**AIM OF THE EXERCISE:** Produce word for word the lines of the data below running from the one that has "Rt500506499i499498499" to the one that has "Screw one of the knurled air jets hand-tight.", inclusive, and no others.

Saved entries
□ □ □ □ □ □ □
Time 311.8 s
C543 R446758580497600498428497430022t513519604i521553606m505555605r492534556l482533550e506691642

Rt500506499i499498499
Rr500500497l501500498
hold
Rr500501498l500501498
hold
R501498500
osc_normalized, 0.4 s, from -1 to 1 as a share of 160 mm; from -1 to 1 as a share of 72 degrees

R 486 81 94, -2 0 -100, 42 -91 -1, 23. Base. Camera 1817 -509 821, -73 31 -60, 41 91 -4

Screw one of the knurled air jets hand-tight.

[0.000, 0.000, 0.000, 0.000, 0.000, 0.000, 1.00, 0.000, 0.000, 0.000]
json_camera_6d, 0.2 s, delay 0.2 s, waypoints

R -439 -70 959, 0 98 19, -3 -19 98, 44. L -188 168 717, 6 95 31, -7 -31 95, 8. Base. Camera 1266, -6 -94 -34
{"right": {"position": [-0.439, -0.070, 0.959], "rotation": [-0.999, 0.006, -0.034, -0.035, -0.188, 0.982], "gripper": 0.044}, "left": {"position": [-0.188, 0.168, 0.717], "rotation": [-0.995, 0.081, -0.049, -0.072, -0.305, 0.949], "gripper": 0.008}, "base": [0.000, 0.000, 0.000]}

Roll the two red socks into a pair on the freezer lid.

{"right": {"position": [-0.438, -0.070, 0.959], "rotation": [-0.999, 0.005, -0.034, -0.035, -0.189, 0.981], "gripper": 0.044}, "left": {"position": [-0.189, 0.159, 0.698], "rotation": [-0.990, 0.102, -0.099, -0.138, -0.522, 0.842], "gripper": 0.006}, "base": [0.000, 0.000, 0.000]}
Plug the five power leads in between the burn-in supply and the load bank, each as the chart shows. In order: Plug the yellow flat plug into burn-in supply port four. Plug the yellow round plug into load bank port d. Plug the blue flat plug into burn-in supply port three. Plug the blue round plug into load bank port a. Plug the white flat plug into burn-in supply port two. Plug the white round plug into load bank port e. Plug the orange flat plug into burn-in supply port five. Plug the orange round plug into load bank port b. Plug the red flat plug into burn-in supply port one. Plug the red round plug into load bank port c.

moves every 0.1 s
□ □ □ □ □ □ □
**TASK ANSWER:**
Rt500506499i499498499
Rr500500497l501500498
hold
Rr500501498l500501498
hold
R501498500
osc_normalized, 0.4 s, from -1 to 1 as a share of 160 mm; from -1 to 1 as a share of 72 degrees

R 486 81 94, -2 0 -100, 42 -91 -1, 23. Base. Camera 1817 -509 821, -73 31 -60, 41 91 -4

Screw one of the knurled air jets hand-tight.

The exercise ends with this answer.